Per-connection recv queues (deleted with FairQueue)

FairQueue aggregated per-connection bounded recv queues with round-robin delivery. The per-connection queues were meant to provide per-peer rate isolation, but in practice a slow consumer just filled whichever queue the recv pump wrote to next. The fairness guarantee that mattered -- preventing one fast producer from starving others -- was better handled by the recv pump's yield-after-N-messages limit. Deleted along with FairQueue, SignalingQueue, and the FairRecv mixin.

Recv-side batching

The recv pump pushes one message at a time into the socket's LimitedQueue. A batch-push that enqueues multiple messages per queue interaction looked like it would reduce per-message queue overhead. In practice the queue push is already minimal -- the bottleneck would have to be the LimitedQueue itself for batching to help, and at that point the design is already at its ceiling.

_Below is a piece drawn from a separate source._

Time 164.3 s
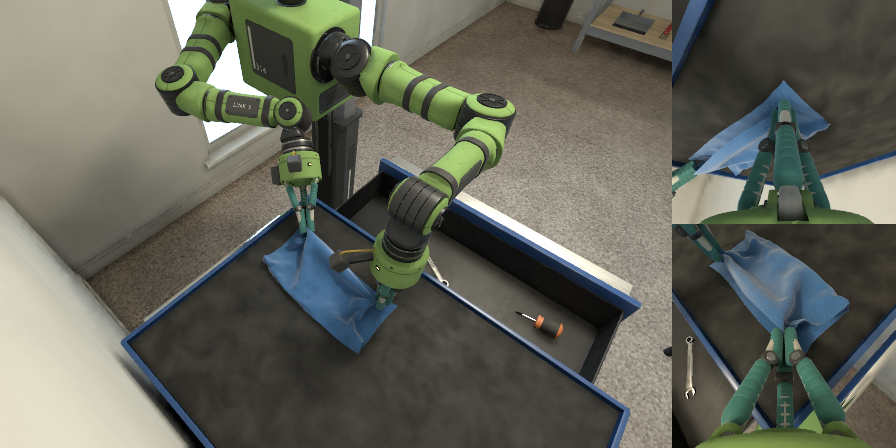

Profile-guided YJIT tuning

--yjit-stats shows 770k send_iseq_missing_optional_kw fallbacks per benchmark run, 99.8 % of all send fallbacks. These come from Thread::SizedQueue#push and #pop, whose C signatures combine an optional positional (non_block) with an optional keyword (timeout:). YJIT cannot fully inline calls that omit either.

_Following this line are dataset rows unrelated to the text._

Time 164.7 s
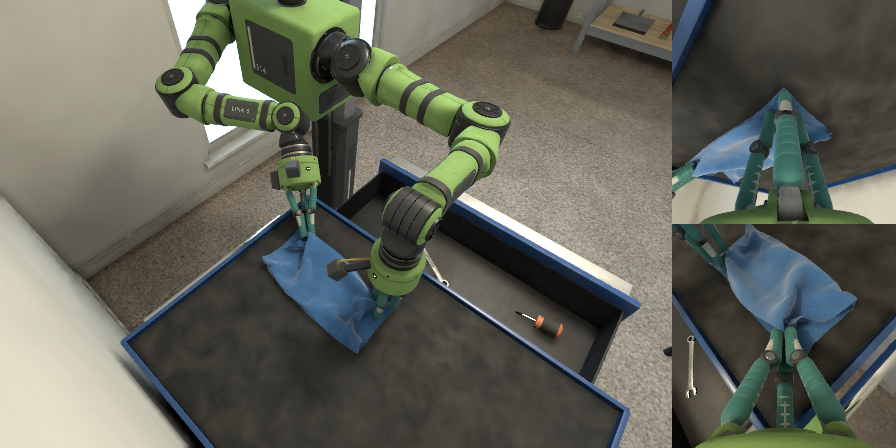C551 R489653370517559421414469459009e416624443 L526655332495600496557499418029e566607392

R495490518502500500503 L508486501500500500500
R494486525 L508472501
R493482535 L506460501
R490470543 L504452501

However, avg_len_in_yjit is 99.9 % -- the hot path already runs almost entirely in JIT-compiled code. The "fallback" means YJIT emits a slightly less optimised (but still native) call stub, not an interpreter drop. Passing all arguments explicitly eliminates the counter but adds per-call overhead that either regresses throughput or shows no consistent improvement. This is a Ruby/YJIT limitation in Thread::SizedQueue, not something fixable from OMQ.

Combined header+body write for short frames

Each ZMTP frame on the unencrypted path issued two @io.write calls: one for the 2-byte header, one for the body. io-stream's Writable#write acquires a Thread::Mutex on every call -- approximately 72 ns uncontended on Ruby 4.0.3 + YJIT. For small messages the mutex overhead outweighed the actual I/O work.

The fix: short frames (body <= 255 bytes, the ZMTP short-frame boundary) now build header + body into a reusable @frame_buf and issue a single @io.write. Long frames keep the existing two-write path to avoid copying large payloads into an intermediary buffer.

Micro-benchmarks confirmed the crossover at roughly 2 KiB:

Body size Two writes Combined (reusable) Δ
8 B 342 ns 163 ns 2.1×
32 B 344 ns 166 ns 2.1×
128 B 343 ns 171 ns 2.0×
512 B 347 ns 183 ns 1.9×
2 KiB 372 ns 370 ns 1.0×
8 KiB 514 ns 737 ns 0.7×

End-to-end PUSH/PULL TCP, single peer:

Size Before After Δ
8 B 524k msg/s 563k msg/s +7.5 %
32 B 493k msg/s 516k msg/s +4.8 %
128 B 477k msg/s 512k msg/s +7.3 %
512 B 392k msg/s 416k msg/s +6.3 %
2 KiB+ unchanged unchanged

The gap between 2× micro and 7 % end-to-end prompted a full pipeline profiling session. Component breakdown for 8 B messages over TCP (1795 ns/msg total):

Component Cost Share
Writable#send prep 125 ns 7 %
io.write (write path) 186 ns 10 %
Mutex#synchronize (ZMTP) 73 ns 4 %
defer_cancel 37 ns 2 %
Queue enq+deq 306 ns 17 %
task.yield / batch 2 ns 0.1 %
Receive path ~1066 ns 59 %

task.yield costs 559 ns per call but fires once per 256-message batch -- effectively free per message. Raising the batch cap would not help.

The receive path dominates because Frame.read_from calls io.peek and io.read_exactly per frame, each acquiring io-stream's internal read mutex. This is the same per-call mutex pattern that the write-side fix addressed, but on the read side it accounts for 59 % of total pipeline cost. Fixing it requires changes to io-stream's read path or a batch-read codec that parses multiple frames from a single buffer -- neither is feasible without upstream cooperation.

Where the ceiling is

Every candidate optimisation from the original roadmap has been investigated. Recv-side batching, YJIT profiling, and io_uring (already active via liburing-dev) either showed no measurable gain or hit upstream limitations. The remaining bottleneck is io-stream's per-call mutex overhead on the read path, which accounts for roughly 60 % of the small-message TCP pipeline. Further gains require either upstream changes to io-stream or a custom batch-read codec that bypasses per-frame mutex acquisition.